What pains me even more is knowing that the administration will change my students’ grades to allow them to pass anyway. I was beginning to see progress in my toughest students. I believe that if they repeat the grade they might have a chance to catch up and gain the confidence and basic skills they need to succeed. Instead, they will move onto the next grade unprepared, forced to sit through classes they don’t understand, feeling helpless and stupid.

Today I graded the second round of national Chemistry exams. Three out of thirteen passed. The other teachers I was working with told me that we’d have to “help out” the other students by giving them extra points. I explained that giving them points wasn’t helping them. They really needed to repeat the grade. They agreed with me that artificially passing students was just perpetuating the problem.

The curriculum itself is a huge problem. It combines 8th, 9th and 10th grade material into one intensive year. The result is an accelerated course that looks more like college than 8th grade. It is impossible to teach that much information even to well-prepared students. Some teachers compromise by “presenting” the material in a massive and incomprehensible flood of information. It’s rather like throwing spaghetti at a wall and hoping some of it sticks. I chose the alternate route of teaching only a fraction of the material in the curriculum but ensuring that most of my students actually learn it.
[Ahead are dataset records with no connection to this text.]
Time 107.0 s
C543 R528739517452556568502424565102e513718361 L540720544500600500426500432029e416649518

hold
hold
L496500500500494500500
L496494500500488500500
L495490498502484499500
I made my tests fair enough that a student who learned what I wanted him to learn could easily get a good grade.

The end result was that students with a good basic understanding of Chemistry and Biology passed my course with a high grade and were exempt from the national exam. Those who struggled and lacked basic knowledge and skills were forced to take it. It's not surprising that they all failed.
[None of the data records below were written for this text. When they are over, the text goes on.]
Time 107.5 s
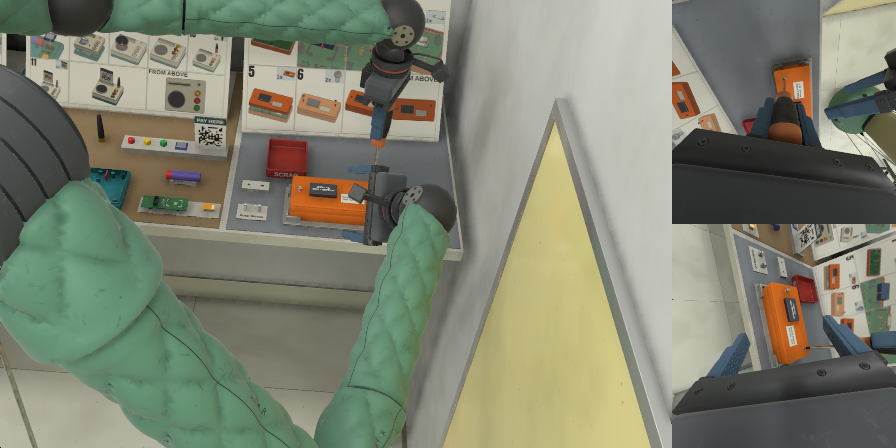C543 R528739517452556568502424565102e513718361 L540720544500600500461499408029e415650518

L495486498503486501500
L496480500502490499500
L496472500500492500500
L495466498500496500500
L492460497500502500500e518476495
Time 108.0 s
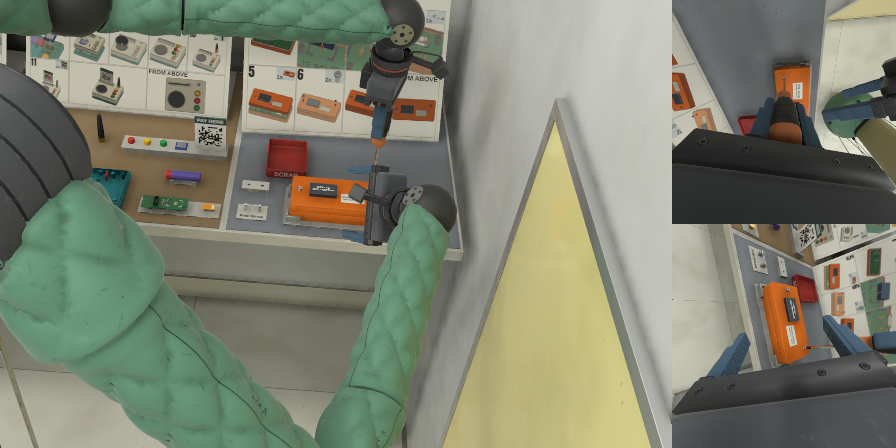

The national exam is horrible. If I were a kid faced with that exam I’d be crying every night. It tests the most minute details of an insanely over-packed curriculum. The good news for the students is that they only need an 8 out of 20 to pass. The bad news is that it’s so ridiculously hard that most of them couldn’t get above a 6.
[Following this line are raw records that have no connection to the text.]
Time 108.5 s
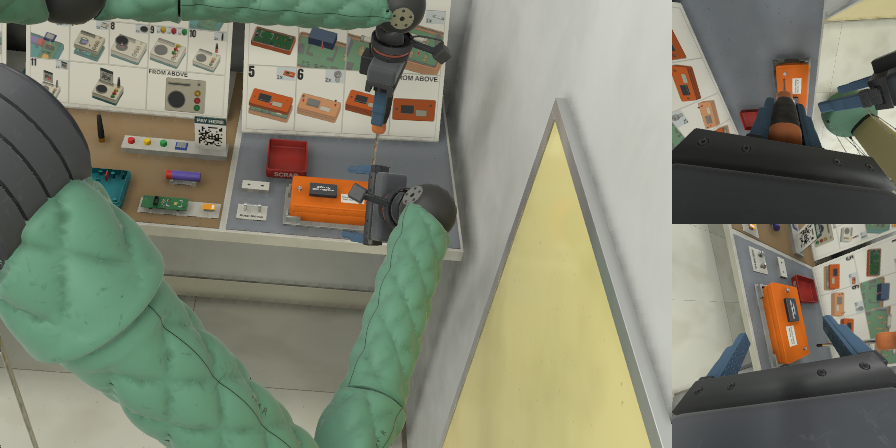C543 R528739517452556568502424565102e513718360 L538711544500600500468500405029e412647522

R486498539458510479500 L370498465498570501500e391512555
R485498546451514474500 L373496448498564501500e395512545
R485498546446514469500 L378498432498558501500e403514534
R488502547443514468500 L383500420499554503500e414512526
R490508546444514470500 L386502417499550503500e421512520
What happens next? The administration of the school is faced with demands from the ministry of education. All that matters is statistics and if the minimum number of students doesn’t pass then ministry officials will conduct an investigation (i.e. an inquisition). When the students fail, the teachers are blamed. I experienced this firsthand after my students failed the first round of exams. I was called into a room with exam monitors who asked me to explain myself. I talked about the root challenges with under-prepared students and an over-packed curriculum but they didn’t want to hear it. The conversation shifted to “what did you do wrong as a teacher that caused your students to fail?” You can imagine how angry and frustrated I felt.

I have the luxury of being a volunteer but other teachers have their jobs on the line. The only course of action they see is to boost grades. The reality is that the administration and teachers are just as frustrated with the system as I am. They don’t want to change grades, but the hierarchy is so immutable and the bureaucracy so thick that they are essentially voiceless against decisions made from above.

I acknowledge that the same problem exists in American schools. There are students in our own country who graduate practically illiterate. Still, I count myself extremely lucky to have been educated in the USA. I feel like most of my teachers did their best to help me learn, my parents supported me throughout and the education system, for all its flaws, was a heck of a lot better than Mozambique!